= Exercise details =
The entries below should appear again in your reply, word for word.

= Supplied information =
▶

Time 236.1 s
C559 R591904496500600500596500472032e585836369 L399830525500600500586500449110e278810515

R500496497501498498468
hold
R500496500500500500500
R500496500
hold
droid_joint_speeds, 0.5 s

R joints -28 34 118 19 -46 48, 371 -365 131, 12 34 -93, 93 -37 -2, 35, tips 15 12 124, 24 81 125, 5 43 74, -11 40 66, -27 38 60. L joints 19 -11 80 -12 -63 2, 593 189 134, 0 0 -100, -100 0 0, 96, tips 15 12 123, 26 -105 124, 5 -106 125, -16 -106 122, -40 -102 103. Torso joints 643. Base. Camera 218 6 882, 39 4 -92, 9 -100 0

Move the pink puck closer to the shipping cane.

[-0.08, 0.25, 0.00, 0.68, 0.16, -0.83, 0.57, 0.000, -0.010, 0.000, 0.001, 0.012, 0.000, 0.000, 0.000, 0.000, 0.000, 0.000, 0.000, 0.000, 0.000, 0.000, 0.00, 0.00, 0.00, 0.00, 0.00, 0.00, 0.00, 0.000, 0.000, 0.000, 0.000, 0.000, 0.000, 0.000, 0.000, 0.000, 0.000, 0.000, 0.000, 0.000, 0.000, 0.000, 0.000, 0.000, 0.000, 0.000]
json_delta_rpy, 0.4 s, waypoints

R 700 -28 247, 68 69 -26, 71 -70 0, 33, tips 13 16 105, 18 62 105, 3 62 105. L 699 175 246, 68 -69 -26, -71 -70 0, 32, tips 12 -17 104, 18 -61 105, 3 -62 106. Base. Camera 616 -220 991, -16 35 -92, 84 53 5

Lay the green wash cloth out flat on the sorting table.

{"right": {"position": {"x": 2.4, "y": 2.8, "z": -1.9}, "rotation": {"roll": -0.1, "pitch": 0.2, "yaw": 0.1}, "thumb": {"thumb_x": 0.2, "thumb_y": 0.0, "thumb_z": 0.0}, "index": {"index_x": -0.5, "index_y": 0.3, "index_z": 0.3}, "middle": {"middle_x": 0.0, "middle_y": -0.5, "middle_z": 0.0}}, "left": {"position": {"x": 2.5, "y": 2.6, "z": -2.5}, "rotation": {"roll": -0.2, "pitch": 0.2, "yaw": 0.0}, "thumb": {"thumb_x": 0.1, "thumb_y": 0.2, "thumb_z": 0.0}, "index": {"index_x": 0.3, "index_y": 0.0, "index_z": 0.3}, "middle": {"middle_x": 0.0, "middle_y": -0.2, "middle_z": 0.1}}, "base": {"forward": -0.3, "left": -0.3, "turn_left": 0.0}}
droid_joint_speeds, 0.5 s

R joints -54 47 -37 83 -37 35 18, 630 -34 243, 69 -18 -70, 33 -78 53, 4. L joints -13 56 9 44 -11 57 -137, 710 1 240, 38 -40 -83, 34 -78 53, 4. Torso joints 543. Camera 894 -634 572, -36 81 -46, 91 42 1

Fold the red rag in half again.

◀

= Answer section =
Time 236.1 s
C559 R591904496500600500596500472032e585836369 L399830525500600500586500449110e278810515

R500496497501498498468
hold
R500496500500500500500
R500496500
hold
droid_joint_speeds, 0.5 s

R joints -28 34 118 19 -46 48, 371 -365 131, 12 34 -93, 93 -37 -2, 35, tips 15 12 124, 24 81 125, 5 43 74, -11 40 66, -27 38 60. L joints 19 -11 80 -12 -63 2, 593 189 134, 0 0 -100, -100 0 0, 96, tips 15 12 123, 26 -105 124, 5 -106 125, -16 -106 122, -40 -102 103. Torso joints 643. Base. Camera 218 6 882, 39 4 -92, 9 -100 0

Move the pink puck closer to the shipping cane.

[-0.08, 0.25, 0.00, 0.68, 0.16, -0.83, 0.57, 0.000, -0.010, 0.000, 0.001, 0.012, 0.000, 0.000, 0.000, 0.000, 0.000, 0.000, 0.000, 0.000, 0.000, 0.000, 0.00, 0.00, 0.00, 0.00, 0.00, 0.00, 0.00, 0.000, 0.000, 0.000, 0.000, 0.000, 0.000, 0.000, 0.000, 0.000, 0.000, 0.000, 0.000, 0.000, 0.000, 0.000, 0.000, 0.000, 0.000, 0.000]
json_delta_rpy, 0.4 s, waypoints

R 700 -28 247, 68 69 -26, 71 -70 0, 33, tips 13 16 105, 18 62 105, 3 62 105. L 699 175 246, 68 -69 -26, -71 -70 0, 32, tips 12 -17 104, 18 -61 105, 3 -62 106. Base. Camera 616 -220 991, -16 35 -92, 84 53 5

Lay the green wash cloth out flat on the sorting table.

{"right": {"position": {"x": 2.4, "y": 2.8, "z": -1.9}, "rotation": {"roll": -0.1, "pitch": 0.2, "yaw": 0.1}, "thumb": {"thumb_x": 0.2, "thumb_y": 0.0, "thumb_z": 0.0}, "index": {"index_x": -0.5, "index_y": 0.3, "index_z": 0.3}, "middle": {"middle_x": 0.0, "middle_y": -0.5, "middle_z": 0.0}}, "left": {"position": {"x": 2.5, "y": 2.6, "z": -2.5}, "rotation": {"roll": -0.2, "pitch": 0.2, "yaw": 0.0}, "thumb": {"thumb_x": 0.1, "thumb_y": 0.2, "thumb_z": 0.0}, "index": {"index_x": 0.3, "index_y": 0.0, "index_z": 0.3}, "middle": {"middle_x": 0.0, "middle_y": -0.2, "middle_z": 0.1}}, "base": {"forward": -0.3, "left": -0.3, "turn_left": 0.0}}
droid_joint_speeds, 0.5 s

R joints -54 47 -37 83 -37 35 18, 630 -34 243, 69 -18 -70, 33 -78 53, 4. L joints -13 56 9 44 -11 57 -137, 710 1 240, 38 -40 -83, 34 -78 53, 4. Torso joints 543. Camera 894 -634 572, -36 81 -46, 91 42 1

Fold the red rag in half again.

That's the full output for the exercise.